After our sessions Judie and I corresponded, discussing the content of her dreams. In trauma, much of the information bypasses the body’s natural way to integrate the events of the day within our long-term memory, which we experience as the past. In our experience, early in the process, dreams typically reflect efforts to integrate the very themes of the work in ART and will gradually move to a more balanced processing of today’s experiences. This is something we especially see on retreats for combat veterans.
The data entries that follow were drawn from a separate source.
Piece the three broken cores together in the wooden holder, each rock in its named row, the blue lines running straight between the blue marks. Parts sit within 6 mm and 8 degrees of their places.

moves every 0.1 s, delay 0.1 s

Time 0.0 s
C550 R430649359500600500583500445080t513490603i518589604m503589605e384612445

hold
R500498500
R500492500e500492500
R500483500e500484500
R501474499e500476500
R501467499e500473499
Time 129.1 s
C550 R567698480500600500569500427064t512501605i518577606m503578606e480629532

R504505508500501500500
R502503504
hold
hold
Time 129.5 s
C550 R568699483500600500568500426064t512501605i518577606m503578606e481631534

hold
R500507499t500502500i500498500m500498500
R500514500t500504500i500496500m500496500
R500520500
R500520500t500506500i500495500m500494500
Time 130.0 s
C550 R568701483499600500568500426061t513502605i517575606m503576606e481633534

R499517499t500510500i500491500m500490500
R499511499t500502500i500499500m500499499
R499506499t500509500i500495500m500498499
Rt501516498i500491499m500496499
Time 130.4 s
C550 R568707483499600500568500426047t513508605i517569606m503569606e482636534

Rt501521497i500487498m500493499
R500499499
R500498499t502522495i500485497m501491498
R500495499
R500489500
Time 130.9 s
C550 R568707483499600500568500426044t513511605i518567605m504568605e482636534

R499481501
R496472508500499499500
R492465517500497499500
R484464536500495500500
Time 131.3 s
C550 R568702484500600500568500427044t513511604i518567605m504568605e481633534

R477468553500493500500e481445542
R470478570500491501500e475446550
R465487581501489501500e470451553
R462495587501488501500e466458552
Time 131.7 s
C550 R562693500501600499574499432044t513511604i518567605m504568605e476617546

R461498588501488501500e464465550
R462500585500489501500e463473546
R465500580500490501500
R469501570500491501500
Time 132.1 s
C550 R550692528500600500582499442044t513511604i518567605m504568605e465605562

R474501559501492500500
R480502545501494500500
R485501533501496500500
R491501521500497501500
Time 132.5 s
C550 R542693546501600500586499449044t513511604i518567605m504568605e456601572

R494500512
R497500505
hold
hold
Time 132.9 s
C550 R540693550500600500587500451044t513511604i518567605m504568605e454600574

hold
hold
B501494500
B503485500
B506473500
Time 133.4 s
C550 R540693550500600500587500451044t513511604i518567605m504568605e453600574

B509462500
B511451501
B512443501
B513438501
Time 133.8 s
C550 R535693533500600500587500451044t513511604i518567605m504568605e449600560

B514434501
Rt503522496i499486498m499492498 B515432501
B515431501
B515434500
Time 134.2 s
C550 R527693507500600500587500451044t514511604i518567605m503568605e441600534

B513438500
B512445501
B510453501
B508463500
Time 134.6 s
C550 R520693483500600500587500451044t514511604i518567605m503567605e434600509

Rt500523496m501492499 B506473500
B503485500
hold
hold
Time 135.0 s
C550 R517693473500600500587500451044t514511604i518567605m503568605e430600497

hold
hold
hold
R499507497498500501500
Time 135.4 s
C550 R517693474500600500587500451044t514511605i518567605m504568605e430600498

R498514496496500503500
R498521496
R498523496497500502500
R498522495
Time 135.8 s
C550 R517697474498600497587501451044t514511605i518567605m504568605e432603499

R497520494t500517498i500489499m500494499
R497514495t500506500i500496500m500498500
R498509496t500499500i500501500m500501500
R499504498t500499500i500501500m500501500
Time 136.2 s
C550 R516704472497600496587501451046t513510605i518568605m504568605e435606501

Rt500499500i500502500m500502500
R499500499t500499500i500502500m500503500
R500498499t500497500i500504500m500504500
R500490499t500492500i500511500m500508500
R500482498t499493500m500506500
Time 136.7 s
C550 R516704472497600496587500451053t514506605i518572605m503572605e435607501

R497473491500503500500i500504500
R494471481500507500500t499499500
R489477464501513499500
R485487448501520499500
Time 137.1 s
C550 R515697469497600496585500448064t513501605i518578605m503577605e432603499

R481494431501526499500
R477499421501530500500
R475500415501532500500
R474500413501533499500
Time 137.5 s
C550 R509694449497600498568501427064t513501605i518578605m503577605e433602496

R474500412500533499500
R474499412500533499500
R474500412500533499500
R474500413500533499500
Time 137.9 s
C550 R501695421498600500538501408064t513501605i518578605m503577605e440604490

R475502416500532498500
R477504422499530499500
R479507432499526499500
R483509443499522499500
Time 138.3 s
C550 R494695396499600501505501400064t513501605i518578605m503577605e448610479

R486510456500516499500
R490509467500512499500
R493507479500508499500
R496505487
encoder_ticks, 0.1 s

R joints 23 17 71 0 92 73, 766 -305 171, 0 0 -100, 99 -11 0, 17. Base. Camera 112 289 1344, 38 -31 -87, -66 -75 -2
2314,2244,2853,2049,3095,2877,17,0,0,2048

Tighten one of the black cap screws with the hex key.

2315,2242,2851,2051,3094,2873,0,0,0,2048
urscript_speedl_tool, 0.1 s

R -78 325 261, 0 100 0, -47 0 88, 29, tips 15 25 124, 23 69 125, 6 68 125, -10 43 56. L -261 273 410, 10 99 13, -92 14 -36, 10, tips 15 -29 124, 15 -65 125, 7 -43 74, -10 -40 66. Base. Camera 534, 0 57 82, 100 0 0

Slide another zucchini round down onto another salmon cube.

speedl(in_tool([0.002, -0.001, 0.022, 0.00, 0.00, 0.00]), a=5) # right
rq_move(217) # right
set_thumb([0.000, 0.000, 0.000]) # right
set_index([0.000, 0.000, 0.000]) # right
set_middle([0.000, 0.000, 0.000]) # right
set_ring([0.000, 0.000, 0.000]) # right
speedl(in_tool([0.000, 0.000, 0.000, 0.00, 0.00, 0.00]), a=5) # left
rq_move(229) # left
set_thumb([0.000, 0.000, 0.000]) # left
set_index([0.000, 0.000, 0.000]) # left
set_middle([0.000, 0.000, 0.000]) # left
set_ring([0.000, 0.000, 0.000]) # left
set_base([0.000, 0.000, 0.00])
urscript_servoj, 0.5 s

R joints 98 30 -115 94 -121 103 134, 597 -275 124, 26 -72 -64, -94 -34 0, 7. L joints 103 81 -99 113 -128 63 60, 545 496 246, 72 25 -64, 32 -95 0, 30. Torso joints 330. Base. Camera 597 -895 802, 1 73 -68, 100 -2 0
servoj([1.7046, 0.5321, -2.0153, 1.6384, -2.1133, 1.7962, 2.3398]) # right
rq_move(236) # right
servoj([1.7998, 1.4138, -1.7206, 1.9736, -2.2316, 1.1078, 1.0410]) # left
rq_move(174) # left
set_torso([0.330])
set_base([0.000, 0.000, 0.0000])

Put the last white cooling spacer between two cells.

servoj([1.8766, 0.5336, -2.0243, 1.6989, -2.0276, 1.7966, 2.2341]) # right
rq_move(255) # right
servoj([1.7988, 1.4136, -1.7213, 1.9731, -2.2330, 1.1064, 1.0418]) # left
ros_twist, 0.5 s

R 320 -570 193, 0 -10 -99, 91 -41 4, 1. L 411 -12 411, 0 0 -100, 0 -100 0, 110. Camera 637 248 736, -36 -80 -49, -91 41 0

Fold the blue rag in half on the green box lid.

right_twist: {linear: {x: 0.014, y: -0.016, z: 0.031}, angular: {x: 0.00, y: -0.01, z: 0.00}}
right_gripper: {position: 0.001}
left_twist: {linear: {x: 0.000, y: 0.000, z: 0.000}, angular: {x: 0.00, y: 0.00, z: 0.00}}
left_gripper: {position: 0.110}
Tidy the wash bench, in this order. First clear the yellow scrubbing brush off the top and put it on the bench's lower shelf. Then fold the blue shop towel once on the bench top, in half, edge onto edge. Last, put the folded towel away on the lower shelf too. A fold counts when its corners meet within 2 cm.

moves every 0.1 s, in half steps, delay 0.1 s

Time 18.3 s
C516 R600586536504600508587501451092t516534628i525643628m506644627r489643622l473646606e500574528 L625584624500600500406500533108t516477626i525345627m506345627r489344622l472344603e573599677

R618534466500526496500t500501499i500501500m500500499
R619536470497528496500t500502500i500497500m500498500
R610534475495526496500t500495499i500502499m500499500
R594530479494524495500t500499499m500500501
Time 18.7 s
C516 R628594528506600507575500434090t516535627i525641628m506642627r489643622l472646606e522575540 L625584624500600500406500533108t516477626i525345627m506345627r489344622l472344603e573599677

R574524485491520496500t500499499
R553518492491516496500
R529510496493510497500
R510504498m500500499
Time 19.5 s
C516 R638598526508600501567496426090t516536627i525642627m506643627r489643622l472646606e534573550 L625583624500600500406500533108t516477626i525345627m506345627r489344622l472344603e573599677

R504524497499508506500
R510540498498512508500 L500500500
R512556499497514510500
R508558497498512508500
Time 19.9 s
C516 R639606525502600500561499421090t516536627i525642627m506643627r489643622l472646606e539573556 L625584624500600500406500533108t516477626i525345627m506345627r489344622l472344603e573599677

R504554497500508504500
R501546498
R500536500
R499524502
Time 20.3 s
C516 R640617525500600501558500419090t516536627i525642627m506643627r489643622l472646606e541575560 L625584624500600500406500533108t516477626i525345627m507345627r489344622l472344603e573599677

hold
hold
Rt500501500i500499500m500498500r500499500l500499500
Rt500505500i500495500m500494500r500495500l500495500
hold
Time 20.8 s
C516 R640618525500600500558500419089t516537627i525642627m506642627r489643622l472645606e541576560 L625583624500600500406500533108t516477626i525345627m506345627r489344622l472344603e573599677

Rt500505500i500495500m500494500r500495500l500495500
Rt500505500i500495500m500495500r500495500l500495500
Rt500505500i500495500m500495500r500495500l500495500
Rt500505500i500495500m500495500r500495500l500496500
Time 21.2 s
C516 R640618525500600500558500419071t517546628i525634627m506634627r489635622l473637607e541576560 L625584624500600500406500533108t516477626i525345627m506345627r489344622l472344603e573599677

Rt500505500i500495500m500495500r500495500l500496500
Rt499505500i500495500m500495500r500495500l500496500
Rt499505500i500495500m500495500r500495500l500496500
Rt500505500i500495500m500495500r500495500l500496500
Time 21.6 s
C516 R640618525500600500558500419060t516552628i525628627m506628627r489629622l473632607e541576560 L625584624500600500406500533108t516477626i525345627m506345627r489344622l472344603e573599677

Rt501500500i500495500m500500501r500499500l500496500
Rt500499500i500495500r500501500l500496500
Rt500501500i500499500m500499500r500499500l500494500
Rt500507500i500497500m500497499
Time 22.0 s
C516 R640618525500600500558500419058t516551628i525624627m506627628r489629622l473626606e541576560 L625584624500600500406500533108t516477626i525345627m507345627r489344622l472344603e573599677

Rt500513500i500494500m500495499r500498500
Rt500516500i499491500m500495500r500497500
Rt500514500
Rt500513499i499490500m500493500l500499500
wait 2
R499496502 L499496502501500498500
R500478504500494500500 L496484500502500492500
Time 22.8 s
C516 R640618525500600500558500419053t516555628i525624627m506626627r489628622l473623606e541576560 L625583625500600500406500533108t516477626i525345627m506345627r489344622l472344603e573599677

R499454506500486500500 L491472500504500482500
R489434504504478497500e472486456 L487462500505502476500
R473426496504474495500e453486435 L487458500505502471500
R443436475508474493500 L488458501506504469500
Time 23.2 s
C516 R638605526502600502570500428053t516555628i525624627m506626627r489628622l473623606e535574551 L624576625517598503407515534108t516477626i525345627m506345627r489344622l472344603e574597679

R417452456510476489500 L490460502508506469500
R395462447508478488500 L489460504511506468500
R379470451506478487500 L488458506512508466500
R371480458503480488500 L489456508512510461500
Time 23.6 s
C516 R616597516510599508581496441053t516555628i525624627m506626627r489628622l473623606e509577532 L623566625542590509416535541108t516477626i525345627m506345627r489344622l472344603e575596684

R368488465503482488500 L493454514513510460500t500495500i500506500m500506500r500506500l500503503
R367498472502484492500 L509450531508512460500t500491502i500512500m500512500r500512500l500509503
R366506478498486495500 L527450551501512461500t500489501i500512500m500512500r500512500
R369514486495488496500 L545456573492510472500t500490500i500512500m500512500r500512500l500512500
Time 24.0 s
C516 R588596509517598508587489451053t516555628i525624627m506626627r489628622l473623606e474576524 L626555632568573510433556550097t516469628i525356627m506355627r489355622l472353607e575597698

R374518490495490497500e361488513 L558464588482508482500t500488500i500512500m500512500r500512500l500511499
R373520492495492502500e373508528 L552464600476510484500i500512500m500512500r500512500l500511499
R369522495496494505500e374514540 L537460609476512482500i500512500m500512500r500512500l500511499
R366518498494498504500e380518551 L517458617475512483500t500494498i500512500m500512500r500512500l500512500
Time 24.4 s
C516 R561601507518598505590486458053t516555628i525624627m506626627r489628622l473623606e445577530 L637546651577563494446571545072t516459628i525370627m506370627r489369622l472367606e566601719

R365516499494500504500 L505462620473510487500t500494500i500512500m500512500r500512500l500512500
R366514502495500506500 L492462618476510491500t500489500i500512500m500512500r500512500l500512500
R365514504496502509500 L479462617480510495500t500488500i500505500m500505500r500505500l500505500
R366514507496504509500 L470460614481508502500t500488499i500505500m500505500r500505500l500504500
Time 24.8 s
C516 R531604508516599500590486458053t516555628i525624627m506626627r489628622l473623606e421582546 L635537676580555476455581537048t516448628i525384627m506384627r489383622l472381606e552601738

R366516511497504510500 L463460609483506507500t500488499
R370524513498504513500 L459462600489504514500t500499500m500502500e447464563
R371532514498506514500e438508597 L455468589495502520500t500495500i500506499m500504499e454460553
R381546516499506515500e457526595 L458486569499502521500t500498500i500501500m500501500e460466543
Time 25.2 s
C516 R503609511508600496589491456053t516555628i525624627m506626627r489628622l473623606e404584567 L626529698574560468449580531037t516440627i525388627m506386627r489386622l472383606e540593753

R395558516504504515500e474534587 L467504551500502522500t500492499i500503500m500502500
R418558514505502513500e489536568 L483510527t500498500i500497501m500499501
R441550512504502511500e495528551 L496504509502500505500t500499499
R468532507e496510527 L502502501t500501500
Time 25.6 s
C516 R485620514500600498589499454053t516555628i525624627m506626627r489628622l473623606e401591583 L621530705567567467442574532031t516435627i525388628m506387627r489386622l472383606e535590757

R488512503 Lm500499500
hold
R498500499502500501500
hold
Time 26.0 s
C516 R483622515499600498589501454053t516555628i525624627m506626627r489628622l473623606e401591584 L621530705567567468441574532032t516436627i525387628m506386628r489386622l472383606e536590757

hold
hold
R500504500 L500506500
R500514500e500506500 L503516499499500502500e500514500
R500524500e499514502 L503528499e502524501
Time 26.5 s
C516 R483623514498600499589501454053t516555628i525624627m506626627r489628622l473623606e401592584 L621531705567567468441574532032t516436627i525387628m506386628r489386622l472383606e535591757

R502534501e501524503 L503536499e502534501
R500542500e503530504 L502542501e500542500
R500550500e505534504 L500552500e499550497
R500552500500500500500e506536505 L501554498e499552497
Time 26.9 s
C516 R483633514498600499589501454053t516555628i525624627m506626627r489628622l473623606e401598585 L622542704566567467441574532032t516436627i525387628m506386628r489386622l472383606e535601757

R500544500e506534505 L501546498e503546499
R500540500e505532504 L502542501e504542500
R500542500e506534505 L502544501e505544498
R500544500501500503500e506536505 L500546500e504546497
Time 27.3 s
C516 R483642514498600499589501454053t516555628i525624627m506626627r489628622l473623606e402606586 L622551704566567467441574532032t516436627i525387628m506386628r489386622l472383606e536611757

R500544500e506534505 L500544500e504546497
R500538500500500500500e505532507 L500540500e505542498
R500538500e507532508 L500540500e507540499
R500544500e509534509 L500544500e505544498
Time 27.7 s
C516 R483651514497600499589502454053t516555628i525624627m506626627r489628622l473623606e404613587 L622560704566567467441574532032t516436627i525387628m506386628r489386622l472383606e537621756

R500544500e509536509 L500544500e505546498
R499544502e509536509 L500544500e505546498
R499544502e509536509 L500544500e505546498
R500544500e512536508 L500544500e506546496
It’s not only amazing to see the distress around events return to an expected level of emotional expression but to see individuals experience the sleep and rest that has been eluding them due to trauma.
I am inspired by those I have had the privilege to spend time with, especially those who share their story in the hope that others can find resolution and peace from the storms of the past. Working with trauma has affirmed my faith in the human spirit. It is a privileged window into personal experiences as well as those of larger events, like working with Veterans and survivors of 9-11. I have witnessed how individuals not only struggle with the pain of loss, abuse and neglect, but there is the struggle to be heard, to be one’s own person, and to risk it all for a sibling or bother in arms. This time with Judie continues to affirm my faith in what is possible. Even as she sorted through her painful events, what emerged was the story of a feisty, brave woman who took on challenges no matter how difficult. She learned from her experiences and continues to openly share that experience and wisdom with others. All in the hope of connecting them to something deeper that can help us become greater than our circumstances. The beauty of this trauma work is that one can move from the details of an experience, to what might or could have been, to simply it has been, to it was. And those memories find new homes in the chapters where they belong. They fade into the past, making room for us to be more present and aware today.